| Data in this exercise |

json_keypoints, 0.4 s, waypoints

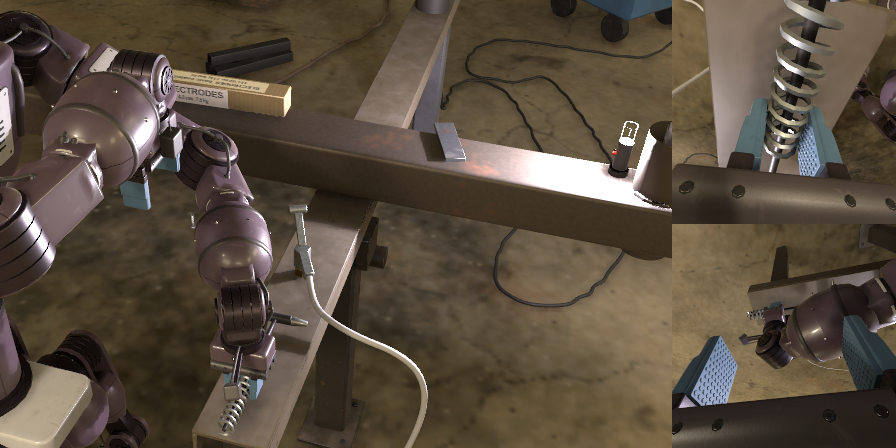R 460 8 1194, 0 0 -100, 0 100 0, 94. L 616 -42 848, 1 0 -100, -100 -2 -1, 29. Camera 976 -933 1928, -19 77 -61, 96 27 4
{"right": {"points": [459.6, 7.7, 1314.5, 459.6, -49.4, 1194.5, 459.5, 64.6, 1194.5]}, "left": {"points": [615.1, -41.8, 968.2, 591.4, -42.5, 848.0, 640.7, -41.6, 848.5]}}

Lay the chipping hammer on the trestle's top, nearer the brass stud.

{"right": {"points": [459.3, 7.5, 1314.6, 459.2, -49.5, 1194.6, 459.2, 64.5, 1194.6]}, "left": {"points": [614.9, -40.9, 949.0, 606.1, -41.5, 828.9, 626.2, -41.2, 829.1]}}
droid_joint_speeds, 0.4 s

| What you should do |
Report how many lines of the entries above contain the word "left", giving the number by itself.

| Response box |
2